Robert Benchley said
that
? Dorothy Parker wrote
that
?
He’d known at that moment that he would never forget her. Just as he knew that someone in that group had to have been head over heels in love with Julia Raines, as he had been himself, and that someone in that group, or near that group, had blamed the rest of them for what happened to her that night.
Sebastian Keller picked up the phone on his desk, punched the number nine, waited, dialed the number, waited. When someone answered, he said: ‘May I have the homicide division, please?’
‘One moment.’
More than a few moments later (Sebastian Keller was getting very precise with his time, even the indiscernible depth and breadth of a few moments), the phone was picked up.
‘Homicide, Detective Paris.’
‘Detective Paris, my name is Sebastian Keller, I’m the head of the English Department at Case Western Reserve University.’

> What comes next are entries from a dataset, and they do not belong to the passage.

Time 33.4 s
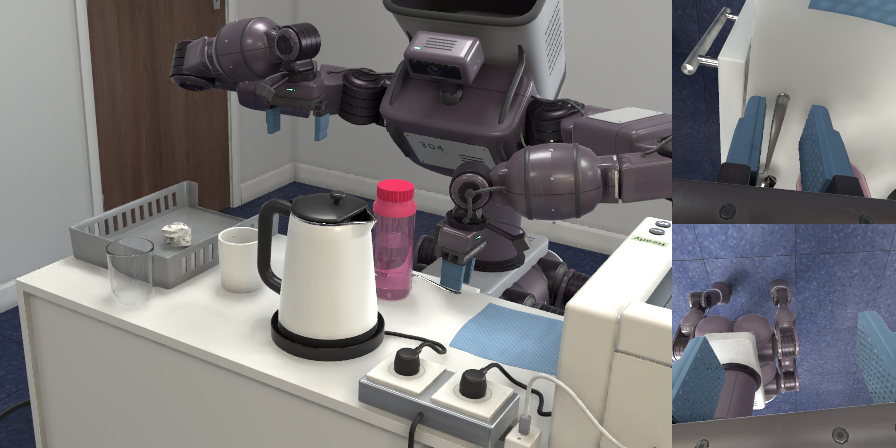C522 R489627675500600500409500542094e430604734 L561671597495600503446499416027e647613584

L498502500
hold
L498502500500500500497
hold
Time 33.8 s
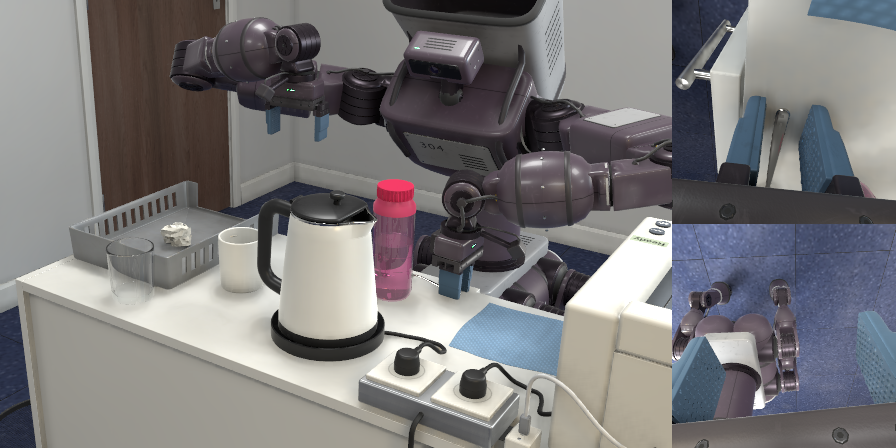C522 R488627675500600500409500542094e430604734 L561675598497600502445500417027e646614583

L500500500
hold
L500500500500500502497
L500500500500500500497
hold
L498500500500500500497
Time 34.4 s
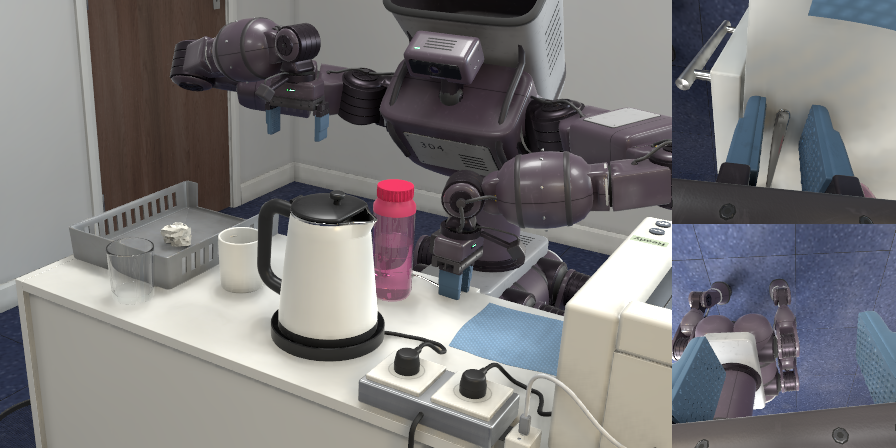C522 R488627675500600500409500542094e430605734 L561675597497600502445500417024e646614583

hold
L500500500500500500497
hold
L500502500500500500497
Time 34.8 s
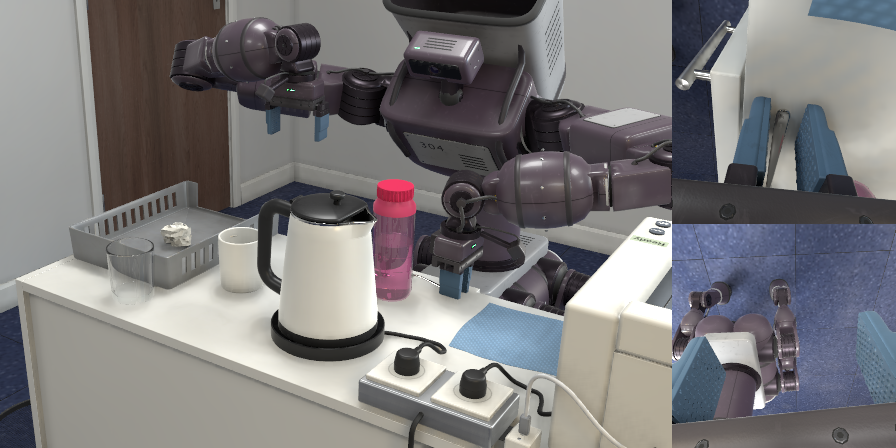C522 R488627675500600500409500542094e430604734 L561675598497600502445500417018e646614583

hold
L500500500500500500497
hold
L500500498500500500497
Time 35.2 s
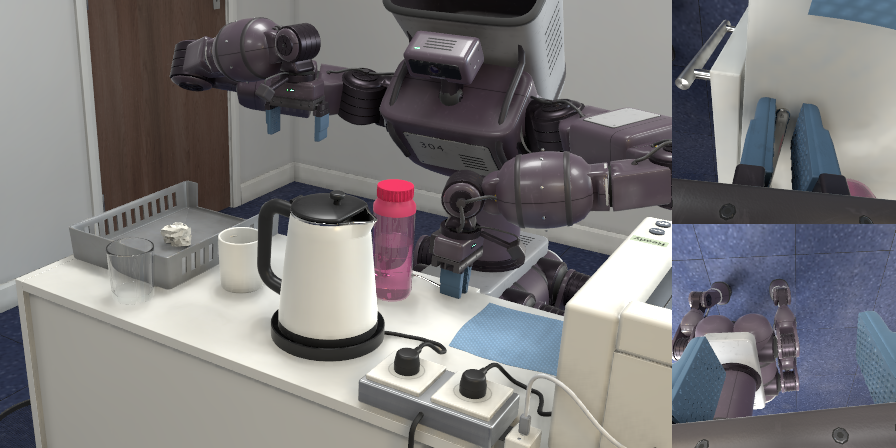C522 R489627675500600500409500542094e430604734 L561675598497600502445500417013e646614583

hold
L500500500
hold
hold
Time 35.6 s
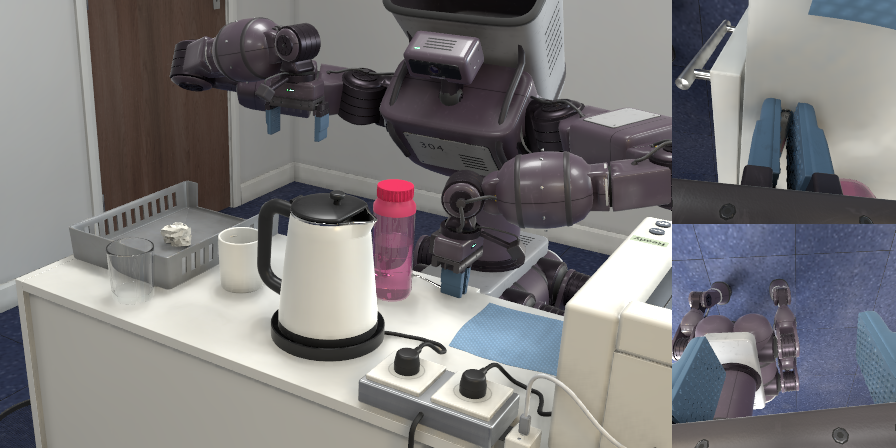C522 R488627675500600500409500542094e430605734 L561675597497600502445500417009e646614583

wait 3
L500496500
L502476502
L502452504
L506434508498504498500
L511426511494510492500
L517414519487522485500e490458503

‘What can I do for you, Mr Keller?’
A bright red rope of pain snuck under the pain medication for a moment, encircling his bowels, knotting tightly, causing him to grip the arms of his chairs. After a moment, it submerged to its tolerable intolerable level.
‘I have some information for you.’
36
On the way out of the back door, the phone rang. Amelia picked up the cordless and continued out onto the deck, the seven or eight million leaves that needed to be raked denying her the luxury of a chair and a cup of coffee for this conversation, whoever it was.
‘Hello?’
‘Mrs St John?’
‘Yes.’
‘Hi, it’s Eddie.’
Eddie? Amelia wondered. Who’s Eddie? ‘I’m sorry. Who is this?’
‘Eddie. Eddie Pankow. From Cybernauts.’
Cybernauts, Amelia thought. What the hell was a cyber— ‘Oh, right, right, the computer guys.’
‘Yes, exactly.’
‘Eddie and . . .’
‘Andy,’ she heard, spoken in a different voice. They were both on the line.
‘Well, how are you guys?’ Amelia asked, smiling. They were, in their way, kind of cute. The fact that they got flustered around her made her feel good. Like she was still in there pitching.
‘Good,’ Eddie said.
‘Both of us,’ Andy added. ‘We’re both, you know,
good
.’
‘That’s great,’ Amelia said, eyeing the leaves. Maddie was home from school, and even with what little help she might provide, it was good to have some assistance. She was anxious to get to it. ‘What can I do for you?’